In radio receiver design you have an LNA, low noise amplifier, as the first stage. It's designed for low noise and to be linear. Idea is take the energy from the antenna and amplify it with as little noise and cross modulation as possible[1].
[1] If the amp is non linear you end up folding out of band signals into your band of interest.
Has anyone worked out what happened to NwAvGuy yet? Afaik he never posted anything about taking a break or going away for a while. Given his pseudonym was totally anonymous I can only speculate - he could be dead or in prison or something...
I was messing about with contact microphones last year and very much akin area to guitar amps as high-impedance, so very much the same issues.

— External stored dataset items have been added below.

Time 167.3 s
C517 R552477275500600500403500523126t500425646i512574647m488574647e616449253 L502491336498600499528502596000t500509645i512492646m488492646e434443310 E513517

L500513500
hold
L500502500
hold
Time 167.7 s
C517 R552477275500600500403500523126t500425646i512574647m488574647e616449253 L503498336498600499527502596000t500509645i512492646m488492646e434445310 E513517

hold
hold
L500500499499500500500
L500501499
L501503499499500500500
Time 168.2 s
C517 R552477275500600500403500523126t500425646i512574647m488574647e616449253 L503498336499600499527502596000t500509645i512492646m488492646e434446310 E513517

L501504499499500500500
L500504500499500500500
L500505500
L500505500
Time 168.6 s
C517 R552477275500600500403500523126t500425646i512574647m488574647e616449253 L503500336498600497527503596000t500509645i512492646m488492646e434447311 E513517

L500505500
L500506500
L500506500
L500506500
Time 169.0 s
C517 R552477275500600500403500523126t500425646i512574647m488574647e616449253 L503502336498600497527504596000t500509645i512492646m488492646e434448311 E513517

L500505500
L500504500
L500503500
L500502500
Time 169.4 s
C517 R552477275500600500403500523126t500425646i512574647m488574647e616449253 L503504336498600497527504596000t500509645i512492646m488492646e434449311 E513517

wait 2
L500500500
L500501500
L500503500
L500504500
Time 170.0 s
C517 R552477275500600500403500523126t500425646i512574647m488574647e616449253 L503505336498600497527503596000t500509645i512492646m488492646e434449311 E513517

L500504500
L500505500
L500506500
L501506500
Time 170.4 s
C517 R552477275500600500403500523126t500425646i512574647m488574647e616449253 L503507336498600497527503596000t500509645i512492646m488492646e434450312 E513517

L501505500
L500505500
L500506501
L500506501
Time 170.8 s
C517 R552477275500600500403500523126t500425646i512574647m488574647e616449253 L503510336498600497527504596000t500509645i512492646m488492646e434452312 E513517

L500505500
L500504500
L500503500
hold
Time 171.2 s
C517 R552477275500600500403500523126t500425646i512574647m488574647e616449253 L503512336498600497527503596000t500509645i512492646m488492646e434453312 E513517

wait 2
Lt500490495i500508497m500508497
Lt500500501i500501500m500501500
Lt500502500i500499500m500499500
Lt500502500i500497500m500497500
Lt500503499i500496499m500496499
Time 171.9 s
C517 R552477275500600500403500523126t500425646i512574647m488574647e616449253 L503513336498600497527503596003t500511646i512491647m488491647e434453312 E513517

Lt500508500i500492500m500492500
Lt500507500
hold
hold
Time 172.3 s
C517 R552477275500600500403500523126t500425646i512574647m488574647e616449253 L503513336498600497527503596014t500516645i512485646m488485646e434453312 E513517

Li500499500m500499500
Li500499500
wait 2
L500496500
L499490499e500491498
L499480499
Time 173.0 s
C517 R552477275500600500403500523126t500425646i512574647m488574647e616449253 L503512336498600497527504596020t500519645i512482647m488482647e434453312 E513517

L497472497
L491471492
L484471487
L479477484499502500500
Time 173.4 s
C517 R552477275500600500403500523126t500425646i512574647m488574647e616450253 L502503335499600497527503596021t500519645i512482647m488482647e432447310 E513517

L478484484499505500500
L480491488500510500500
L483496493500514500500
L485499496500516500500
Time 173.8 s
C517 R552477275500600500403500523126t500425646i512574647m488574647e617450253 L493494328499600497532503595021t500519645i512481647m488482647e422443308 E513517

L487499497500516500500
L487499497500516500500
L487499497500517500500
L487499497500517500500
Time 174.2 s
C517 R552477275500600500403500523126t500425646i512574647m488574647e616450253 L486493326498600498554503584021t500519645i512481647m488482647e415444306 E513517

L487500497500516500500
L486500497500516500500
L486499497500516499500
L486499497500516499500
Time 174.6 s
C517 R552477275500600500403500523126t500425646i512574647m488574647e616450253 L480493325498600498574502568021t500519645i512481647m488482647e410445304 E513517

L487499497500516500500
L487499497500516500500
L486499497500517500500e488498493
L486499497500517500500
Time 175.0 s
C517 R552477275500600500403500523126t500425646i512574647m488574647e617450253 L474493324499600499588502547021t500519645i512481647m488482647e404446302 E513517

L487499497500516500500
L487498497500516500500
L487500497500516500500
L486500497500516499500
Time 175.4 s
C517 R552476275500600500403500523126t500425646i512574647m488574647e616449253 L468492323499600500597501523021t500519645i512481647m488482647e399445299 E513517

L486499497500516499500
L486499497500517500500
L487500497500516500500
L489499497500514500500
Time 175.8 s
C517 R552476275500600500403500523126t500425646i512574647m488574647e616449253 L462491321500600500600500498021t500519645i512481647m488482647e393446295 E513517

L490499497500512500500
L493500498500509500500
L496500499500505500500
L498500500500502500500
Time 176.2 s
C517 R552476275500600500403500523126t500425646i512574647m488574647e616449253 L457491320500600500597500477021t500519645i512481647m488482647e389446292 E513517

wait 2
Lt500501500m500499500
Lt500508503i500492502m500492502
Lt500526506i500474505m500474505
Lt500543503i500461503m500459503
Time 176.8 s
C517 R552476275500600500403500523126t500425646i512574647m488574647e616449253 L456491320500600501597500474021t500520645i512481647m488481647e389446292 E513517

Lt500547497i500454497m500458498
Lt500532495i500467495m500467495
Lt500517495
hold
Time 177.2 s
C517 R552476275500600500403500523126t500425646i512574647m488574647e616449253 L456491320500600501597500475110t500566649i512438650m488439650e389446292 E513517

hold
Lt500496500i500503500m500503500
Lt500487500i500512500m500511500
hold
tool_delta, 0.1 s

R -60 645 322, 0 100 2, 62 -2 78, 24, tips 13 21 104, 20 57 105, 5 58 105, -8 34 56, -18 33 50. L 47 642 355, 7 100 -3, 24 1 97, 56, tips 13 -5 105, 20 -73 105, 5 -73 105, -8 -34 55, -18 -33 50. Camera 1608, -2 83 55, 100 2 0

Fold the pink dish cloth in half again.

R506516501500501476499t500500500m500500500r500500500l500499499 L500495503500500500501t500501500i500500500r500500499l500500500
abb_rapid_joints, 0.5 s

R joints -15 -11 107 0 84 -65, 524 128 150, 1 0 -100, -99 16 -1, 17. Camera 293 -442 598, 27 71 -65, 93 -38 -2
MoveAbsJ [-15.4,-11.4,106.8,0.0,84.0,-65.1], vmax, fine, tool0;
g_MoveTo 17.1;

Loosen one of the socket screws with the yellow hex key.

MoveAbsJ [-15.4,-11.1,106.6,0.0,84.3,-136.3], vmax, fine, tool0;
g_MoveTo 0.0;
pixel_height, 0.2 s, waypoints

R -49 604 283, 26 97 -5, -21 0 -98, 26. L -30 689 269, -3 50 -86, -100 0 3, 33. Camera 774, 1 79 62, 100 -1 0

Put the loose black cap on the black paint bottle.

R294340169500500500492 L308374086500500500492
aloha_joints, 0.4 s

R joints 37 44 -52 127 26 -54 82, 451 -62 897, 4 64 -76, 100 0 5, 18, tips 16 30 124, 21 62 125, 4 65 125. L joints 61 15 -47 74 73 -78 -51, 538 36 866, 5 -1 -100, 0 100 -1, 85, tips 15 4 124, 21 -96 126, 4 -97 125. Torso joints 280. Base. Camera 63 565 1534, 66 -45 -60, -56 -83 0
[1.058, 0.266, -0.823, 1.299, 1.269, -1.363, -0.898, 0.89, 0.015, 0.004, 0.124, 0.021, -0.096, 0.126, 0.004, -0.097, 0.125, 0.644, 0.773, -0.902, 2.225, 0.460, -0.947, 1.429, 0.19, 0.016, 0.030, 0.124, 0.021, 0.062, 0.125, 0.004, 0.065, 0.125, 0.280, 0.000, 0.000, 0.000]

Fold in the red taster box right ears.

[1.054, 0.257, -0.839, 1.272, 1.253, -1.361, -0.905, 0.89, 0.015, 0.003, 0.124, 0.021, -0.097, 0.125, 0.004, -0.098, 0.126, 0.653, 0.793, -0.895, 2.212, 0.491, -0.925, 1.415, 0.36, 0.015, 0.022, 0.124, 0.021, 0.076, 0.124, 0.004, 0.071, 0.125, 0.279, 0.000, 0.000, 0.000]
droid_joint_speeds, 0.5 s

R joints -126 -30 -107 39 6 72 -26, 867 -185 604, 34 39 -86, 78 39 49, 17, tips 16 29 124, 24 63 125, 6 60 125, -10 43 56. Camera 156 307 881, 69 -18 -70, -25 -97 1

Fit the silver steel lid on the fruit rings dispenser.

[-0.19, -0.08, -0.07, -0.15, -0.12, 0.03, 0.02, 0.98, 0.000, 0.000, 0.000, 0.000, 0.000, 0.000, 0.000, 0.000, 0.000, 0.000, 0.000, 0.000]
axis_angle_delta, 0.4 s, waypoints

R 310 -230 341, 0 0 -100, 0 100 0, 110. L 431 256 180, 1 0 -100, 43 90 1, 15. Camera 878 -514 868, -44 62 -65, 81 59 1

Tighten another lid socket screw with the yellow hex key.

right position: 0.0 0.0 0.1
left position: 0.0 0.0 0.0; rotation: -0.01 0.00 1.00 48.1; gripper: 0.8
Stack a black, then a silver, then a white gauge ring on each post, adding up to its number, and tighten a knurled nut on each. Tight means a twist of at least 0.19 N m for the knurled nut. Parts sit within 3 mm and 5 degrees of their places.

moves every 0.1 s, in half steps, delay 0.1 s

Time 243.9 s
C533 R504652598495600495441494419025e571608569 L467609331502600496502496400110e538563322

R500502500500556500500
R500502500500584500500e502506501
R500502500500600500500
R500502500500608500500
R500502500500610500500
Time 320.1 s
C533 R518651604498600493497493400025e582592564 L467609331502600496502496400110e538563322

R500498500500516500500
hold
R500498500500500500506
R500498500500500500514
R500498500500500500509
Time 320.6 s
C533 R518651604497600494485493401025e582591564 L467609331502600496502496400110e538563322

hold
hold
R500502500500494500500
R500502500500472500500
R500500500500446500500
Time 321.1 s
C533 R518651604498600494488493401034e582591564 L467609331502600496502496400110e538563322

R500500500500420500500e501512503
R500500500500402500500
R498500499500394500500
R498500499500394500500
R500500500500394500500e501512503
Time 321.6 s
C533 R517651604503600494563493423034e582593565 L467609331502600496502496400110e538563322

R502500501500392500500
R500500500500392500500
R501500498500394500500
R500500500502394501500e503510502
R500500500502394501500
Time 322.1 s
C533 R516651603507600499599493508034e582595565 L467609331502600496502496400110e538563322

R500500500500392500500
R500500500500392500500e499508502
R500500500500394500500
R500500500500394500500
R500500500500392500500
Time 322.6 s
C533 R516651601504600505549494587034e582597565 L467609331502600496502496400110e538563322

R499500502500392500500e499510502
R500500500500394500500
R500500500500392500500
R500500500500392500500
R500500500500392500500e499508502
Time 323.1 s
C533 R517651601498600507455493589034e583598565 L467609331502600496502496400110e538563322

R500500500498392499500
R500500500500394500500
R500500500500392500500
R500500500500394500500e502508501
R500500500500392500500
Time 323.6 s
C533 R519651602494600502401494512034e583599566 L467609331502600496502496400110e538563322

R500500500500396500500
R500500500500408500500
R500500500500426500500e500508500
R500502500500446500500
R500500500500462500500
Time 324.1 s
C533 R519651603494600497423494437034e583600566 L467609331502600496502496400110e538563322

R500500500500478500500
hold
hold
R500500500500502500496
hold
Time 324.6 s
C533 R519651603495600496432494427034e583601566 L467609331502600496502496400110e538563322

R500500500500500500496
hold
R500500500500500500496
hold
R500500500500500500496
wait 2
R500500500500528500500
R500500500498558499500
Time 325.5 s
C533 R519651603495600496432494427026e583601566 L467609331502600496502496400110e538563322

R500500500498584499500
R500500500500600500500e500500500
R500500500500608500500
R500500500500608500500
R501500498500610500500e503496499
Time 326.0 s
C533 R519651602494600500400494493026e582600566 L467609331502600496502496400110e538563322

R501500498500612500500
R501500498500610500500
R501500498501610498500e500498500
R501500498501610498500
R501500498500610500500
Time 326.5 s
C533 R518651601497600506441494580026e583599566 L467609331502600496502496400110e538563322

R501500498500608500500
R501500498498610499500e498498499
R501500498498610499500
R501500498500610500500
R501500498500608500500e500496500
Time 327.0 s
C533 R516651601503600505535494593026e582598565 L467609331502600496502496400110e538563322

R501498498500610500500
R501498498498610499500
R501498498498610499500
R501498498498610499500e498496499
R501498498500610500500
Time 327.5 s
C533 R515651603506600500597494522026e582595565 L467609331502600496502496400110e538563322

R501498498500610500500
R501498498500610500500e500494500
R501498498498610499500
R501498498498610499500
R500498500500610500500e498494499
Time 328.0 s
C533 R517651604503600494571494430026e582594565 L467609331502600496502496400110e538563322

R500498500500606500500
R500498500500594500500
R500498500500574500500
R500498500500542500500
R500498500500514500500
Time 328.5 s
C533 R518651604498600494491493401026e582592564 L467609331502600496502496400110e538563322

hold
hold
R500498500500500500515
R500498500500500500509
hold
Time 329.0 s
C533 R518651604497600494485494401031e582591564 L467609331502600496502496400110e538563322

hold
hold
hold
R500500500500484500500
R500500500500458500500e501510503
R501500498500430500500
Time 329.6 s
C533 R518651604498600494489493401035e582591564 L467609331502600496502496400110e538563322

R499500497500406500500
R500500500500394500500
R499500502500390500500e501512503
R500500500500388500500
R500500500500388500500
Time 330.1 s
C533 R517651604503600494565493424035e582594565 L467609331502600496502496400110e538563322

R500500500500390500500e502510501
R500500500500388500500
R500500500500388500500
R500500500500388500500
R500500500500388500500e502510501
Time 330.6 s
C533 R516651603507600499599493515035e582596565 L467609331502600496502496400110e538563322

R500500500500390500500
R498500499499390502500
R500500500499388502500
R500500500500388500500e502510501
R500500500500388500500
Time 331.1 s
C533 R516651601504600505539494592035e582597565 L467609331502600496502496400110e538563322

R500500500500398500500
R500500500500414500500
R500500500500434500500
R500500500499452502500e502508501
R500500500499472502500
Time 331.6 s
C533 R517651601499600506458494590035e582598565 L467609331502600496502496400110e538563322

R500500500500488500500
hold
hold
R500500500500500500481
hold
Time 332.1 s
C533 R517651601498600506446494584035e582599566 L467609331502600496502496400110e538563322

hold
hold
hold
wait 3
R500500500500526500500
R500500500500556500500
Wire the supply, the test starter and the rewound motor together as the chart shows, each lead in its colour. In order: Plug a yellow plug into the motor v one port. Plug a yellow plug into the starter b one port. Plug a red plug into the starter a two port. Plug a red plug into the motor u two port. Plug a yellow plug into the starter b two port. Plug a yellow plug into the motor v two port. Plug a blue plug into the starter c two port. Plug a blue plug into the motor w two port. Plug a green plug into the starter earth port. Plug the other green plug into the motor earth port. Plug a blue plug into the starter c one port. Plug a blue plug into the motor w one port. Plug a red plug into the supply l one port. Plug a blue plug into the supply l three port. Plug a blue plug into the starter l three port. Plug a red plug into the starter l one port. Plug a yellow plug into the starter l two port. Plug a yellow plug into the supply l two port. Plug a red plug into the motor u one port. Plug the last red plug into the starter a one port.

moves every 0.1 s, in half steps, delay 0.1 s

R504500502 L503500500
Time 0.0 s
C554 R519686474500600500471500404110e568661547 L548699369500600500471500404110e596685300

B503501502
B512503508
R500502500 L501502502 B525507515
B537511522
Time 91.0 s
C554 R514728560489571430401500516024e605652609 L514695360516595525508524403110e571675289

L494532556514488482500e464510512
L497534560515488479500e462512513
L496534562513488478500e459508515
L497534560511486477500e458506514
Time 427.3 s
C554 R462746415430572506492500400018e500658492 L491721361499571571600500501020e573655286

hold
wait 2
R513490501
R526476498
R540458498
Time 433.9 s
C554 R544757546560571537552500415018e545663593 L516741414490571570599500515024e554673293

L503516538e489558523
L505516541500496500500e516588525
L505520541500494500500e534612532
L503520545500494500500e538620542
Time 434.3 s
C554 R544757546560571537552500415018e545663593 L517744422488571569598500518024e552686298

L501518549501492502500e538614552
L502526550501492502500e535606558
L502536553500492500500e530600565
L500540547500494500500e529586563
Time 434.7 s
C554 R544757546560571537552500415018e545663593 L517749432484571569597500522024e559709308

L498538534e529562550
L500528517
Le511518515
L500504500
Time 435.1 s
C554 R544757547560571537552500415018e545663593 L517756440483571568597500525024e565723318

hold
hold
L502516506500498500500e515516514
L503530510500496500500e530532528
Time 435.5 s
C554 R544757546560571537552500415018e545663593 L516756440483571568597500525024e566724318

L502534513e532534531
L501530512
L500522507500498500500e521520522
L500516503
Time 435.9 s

If you run on batteries you will find it works best, as with anything mains, you will want a good ground.
What I did find was that if you use peizo's back to back you can effect a balanced signal and that in itself helps immensely in eliminating much of the noise. You can also use a contact material sandwich in-between the piezo discs and effect how it works tone wise as well as become more zoned in the pick-up area.
But impedance matching is, as with guitars, very much key for pre-amps.
As for input levels and clipping - the rise of 32bit float has made a huge difference and means you can not worry about mic input levels at the ADC stage as much and normalise everything in post, sorting the levels out then without any fear of clipping at all.
Though those just unbalanced input designs, alas I'm not aware of any balanced contact mic's on the market - but can easily make them yourself using the above approach.
One common solution for piezo pickups / contact mics is to put an amplifier or buffer near the pickups, powered by a 9V battery or 48V phantom power.
The piezo pickup is not balanced but it's not necessary, you can make the output of the amplifier balanced. This is the same way that condenser mics work. The microphone capsule itself is not balanced, but it doesn't need to be... the output of the amplifier or buffer is balanced and that's all you need.
I was surprised to find that after replacing most of the op-amps in a ADA MP-1 pre-amp, most of that orientation-sensitive remaining buzz that you still get with humbucking pickups was seriously reduced.
When I'm playing at a low volume, I can just mute the strings and put the guitar on a stand to get it to be quiet. On a high-gain program using the tube board and all.
The reason for some of the buzz is that the circuits are amplifying common mode. The op-amps are operated in feedback meaning that the - and + inputs are at nearly the same voltage. However, the incoming common mode noise moves that entire voltage; and it's possible for the common movement of +/- to itself be amplified.
So that is to say, suppose you have this representative single-ended stage:
The guitar cable's shield is connected to GND. Now suppose that GND is oscillating at 60 Hz due to the cable shield picking up EMI. (The cable shield is a big area of copper bathed in noisy electric fields, with nothing shielding it, and is galvanically connected to your amp!)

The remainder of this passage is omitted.